You are viewing a plain text version of this content. The canonical link for it is here.

Posted to user@hbase.apache.org by Stanislav Barton <st...@internetmemory.net> on 2012/01/11 15:47:18 UTC

bulk loading and RegionObservers

Hello,

I tried to find the information in the documentation but it is still
not clear to me. I do a lot of bulk loading using the MapReduce job
whose output is HFiles that are automatically loaded to HBase and I
was wondering whether this way (my guess is that it is so) I do bypass
the RegionObserver mechanisms. Meaning that such defined coprocessors
won't get fired up when the new data is loaded in HBase. Is my
assumption correct?

Stan

Re: bulk loading and RegionObservers

Posted by Stanislav Barton <st...@internetmemory.net>.

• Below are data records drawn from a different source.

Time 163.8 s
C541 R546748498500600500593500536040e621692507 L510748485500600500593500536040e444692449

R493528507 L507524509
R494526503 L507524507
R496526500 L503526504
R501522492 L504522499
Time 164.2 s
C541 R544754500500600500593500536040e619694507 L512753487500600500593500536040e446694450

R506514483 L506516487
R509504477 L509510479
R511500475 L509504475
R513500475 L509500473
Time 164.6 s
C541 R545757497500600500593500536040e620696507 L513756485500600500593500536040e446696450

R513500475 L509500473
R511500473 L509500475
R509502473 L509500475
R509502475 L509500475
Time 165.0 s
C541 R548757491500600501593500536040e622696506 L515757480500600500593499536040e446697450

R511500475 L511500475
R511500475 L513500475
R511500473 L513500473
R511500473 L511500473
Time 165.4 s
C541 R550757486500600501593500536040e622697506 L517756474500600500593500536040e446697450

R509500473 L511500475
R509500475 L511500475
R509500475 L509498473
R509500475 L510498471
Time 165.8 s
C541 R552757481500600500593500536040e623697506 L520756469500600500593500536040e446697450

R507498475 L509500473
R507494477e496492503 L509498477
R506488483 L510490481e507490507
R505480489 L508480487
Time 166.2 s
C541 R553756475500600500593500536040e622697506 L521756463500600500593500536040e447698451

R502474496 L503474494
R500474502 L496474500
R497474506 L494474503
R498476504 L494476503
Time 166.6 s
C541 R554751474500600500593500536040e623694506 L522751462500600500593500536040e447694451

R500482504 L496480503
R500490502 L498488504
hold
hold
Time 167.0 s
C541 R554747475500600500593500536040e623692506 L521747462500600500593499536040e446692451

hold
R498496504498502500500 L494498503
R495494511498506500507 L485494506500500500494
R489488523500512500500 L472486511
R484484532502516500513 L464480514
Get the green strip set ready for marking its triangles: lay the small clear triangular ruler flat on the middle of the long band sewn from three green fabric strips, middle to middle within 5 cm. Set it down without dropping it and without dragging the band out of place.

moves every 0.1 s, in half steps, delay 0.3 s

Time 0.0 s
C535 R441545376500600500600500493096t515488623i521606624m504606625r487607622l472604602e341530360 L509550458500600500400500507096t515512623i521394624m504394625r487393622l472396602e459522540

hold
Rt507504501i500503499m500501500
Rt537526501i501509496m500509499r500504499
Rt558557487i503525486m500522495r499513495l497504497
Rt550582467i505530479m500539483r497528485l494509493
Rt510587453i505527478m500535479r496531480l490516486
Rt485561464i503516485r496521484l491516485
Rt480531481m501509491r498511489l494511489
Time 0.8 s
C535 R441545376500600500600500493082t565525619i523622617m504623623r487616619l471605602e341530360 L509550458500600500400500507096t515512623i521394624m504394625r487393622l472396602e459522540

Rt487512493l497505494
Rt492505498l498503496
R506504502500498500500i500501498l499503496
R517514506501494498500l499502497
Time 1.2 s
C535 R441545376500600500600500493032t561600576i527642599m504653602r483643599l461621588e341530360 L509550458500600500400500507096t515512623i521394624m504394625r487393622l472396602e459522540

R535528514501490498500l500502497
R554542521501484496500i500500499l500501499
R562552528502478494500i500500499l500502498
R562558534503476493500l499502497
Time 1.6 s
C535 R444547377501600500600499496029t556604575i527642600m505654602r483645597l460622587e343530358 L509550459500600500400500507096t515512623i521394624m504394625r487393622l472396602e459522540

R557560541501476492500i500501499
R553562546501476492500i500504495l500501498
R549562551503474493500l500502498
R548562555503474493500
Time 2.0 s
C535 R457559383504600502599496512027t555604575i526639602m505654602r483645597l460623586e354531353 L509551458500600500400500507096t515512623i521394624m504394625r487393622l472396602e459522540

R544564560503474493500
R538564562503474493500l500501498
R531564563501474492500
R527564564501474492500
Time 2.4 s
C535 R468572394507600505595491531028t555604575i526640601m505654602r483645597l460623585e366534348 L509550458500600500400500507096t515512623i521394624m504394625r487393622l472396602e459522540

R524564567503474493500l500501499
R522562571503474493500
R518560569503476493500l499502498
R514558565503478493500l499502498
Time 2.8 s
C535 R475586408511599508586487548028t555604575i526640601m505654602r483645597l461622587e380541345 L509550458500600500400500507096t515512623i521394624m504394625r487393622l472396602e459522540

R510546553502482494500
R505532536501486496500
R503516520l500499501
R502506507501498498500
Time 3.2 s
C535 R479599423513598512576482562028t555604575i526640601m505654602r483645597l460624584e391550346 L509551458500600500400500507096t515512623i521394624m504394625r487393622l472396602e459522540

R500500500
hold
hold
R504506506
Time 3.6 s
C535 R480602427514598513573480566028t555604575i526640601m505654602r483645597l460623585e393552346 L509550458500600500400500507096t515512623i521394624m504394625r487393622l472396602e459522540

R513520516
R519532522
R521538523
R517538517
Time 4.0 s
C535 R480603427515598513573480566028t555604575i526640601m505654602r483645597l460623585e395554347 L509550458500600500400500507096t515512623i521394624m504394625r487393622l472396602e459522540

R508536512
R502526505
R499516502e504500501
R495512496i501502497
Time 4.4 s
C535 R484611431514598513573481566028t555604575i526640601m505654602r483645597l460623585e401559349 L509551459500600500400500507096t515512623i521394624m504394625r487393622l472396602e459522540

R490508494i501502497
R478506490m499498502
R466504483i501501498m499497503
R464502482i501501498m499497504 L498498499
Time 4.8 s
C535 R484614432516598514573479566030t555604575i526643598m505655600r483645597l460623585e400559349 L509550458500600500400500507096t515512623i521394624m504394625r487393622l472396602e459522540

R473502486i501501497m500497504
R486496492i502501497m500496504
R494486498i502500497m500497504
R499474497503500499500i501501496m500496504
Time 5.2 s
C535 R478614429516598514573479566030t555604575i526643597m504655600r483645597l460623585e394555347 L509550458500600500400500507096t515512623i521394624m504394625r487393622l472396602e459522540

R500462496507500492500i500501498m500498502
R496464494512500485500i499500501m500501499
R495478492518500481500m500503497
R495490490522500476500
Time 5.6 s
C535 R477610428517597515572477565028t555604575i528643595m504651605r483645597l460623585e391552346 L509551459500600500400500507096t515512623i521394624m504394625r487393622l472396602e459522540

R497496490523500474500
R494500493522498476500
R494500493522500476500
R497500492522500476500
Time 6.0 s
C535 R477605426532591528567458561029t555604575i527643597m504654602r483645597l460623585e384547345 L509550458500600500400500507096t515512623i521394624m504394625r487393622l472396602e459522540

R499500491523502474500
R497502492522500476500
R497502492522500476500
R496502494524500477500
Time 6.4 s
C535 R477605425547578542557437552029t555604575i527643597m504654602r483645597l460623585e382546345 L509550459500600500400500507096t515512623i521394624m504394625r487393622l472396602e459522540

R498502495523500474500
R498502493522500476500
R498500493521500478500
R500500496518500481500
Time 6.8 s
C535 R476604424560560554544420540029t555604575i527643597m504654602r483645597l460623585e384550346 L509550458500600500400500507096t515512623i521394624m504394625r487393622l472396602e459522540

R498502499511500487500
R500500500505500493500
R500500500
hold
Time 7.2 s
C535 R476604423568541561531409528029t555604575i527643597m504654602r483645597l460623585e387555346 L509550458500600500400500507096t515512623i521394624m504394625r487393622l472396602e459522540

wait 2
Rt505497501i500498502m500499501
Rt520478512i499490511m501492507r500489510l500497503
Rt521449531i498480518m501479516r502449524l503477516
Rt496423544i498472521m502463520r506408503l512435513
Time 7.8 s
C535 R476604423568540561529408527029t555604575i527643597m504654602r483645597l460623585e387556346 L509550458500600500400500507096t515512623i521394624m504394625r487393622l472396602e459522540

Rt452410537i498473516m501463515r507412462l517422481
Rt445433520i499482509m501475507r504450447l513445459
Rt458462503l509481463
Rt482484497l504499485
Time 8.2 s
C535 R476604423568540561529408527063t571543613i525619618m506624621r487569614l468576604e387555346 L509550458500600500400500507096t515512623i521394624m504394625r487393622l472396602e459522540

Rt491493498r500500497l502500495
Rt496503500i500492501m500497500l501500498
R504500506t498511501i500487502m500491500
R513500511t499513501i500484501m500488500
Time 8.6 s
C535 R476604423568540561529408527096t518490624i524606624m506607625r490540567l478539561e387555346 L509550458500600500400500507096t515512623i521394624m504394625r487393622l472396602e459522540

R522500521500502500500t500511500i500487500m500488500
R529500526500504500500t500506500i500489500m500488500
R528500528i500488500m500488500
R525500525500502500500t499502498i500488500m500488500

Andrew Purtell <ap...@...> writes:

 
> CPs hook compaction by allowing one to wrap the scanner that is iterating over
the store files. So the
> wrapper gets a chance to examine the KeyValues being processed and also has an
opportunity to modify or
> drop them. 
>  
> Similarly for incoming HFiles for bulk load, the CP could be given a scanner
iterating over those files, if
> you had a RegionObserver installed. You would be given the option in effect to
rewrite the incoming HFiles
> before they are handed over to the RegionServer for addition to the region.
> 
> This is the right approach to interface design here, IMO, because the fact you
are given a scanner
> highlights the bulk nature of the input.
> 
> Is this something you could use?
> 
> Best regards,
> 
>   - Andy
> 
> Problems worthy of attack prove their worth by hitting back. - Piet Hein (via
Tom White)
> 


Yes, I think that might become handy, at least to let know the trigger code 
that new stuff is coming.

stan

Re: bulk loading and RegionObservers

Posted by Andrew Purtell <ap...@apache.org>.

> I think that the people demanding such method of access would like to have the
> ability to trigger the action on a row level (so again when a Put with new
> values come). But I think that this would not scale - it would take a long time
> to scan the new region and fire prePut() call on RO for the new region?

CPs hook compaction by allowing one to wrap the scanner that is iterating over the store files. So the wrapper gets a chance to examine the KeyValues being processed and also has an opportunity to modify or drop them. 
 
Similarly for incoming HFiles for bulk load, the CP could be given a scanner iterating over those files, if you had a RegionObserver installed. You would be given the option in effect to rewrite the incoming HFiles before they are handed over to the RegionServer for addition to the region.

This is the right approach to interface design here, IMO, because the fact you are given a scanner highlights the bulk nature of the input.

Is this something you could use?


Best regards,


  - Andy

Problems worthy of attack prove their worth by hitting back. - Piet Hein (via Tom White)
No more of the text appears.